On Wed, Feb 11, 2015 at 2:56 PM, Corey Nolet 
cjno...@gmail.commailto:cjno...@gmail.com wrote:
Doesn't iter still need to fit entirely into memory?

On Wed, Feb 11, 2015 at 5:55 PM, Mark Hamstra 
m...@clearstorydata.commailto:m...@clearstorydata.com wrote:
rdd.mapPartitions { iter =
  val grouped = iter.grouped(batchSize)
  for (group - grouped) { ... }
}

On Wed, Feb 11, 2015 at 2:44 PM, Corey Nolet 
cjno...@gmail.commailto:cjno...@gmail.com wrote:
I think the word partition here is a tad different than the term partition 
that we use in Spark.
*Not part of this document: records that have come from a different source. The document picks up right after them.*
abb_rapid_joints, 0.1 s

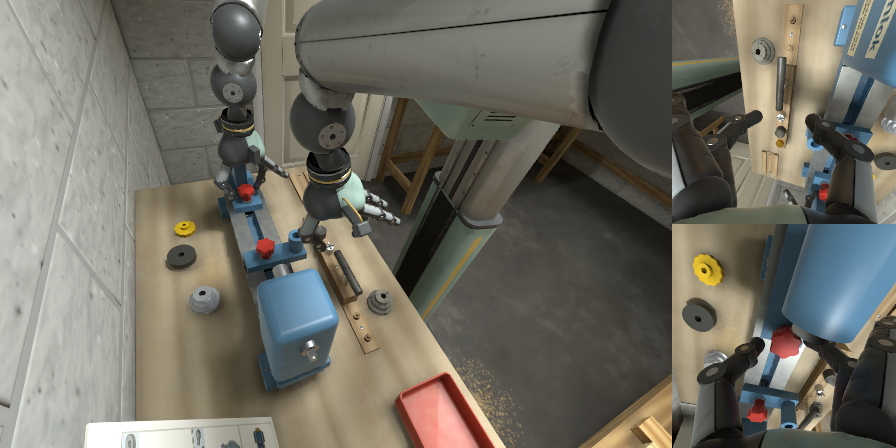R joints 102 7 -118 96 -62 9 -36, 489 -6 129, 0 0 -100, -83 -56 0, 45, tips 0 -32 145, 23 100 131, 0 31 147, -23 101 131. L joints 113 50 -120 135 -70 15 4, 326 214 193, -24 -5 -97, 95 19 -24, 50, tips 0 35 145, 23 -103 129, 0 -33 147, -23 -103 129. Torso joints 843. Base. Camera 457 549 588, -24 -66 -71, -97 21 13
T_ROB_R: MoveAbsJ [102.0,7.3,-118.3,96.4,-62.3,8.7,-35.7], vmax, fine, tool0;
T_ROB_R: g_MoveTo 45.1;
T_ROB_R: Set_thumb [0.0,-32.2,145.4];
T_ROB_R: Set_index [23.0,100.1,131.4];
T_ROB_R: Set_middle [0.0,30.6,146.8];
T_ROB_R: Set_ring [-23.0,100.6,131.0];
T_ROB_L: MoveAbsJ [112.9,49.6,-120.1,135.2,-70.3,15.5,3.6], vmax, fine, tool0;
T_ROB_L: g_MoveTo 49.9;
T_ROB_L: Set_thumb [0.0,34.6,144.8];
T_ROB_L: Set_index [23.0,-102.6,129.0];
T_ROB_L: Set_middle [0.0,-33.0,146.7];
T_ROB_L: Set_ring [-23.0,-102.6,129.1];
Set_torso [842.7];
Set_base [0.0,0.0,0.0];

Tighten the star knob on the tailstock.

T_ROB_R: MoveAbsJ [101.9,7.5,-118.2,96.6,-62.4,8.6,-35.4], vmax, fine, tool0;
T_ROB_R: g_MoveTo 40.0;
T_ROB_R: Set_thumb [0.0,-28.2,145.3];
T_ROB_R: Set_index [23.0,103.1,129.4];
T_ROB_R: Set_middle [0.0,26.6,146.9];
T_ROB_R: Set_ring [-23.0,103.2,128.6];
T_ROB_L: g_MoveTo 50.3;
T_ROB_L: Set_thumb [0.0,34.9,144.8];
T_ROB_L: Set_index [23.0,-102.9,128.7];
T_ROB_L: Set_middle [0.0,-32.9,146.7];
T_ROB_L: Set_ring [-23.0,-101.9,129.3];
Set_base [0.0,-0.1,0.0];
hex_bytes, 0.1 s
Basically, I want something similar to Guava's 
Iterables.partition [1], that is, If I have an RDD[People] and I want to run an 
algorithm that can be optimized by working on 30 people at a time, I'd like to 
be able to say:

val rdd: RDD[People] = .
val partitioned: RDD[Seq[People]] = rdd.partition(30)

I also don't want any shuffling- everything can still be processed locally.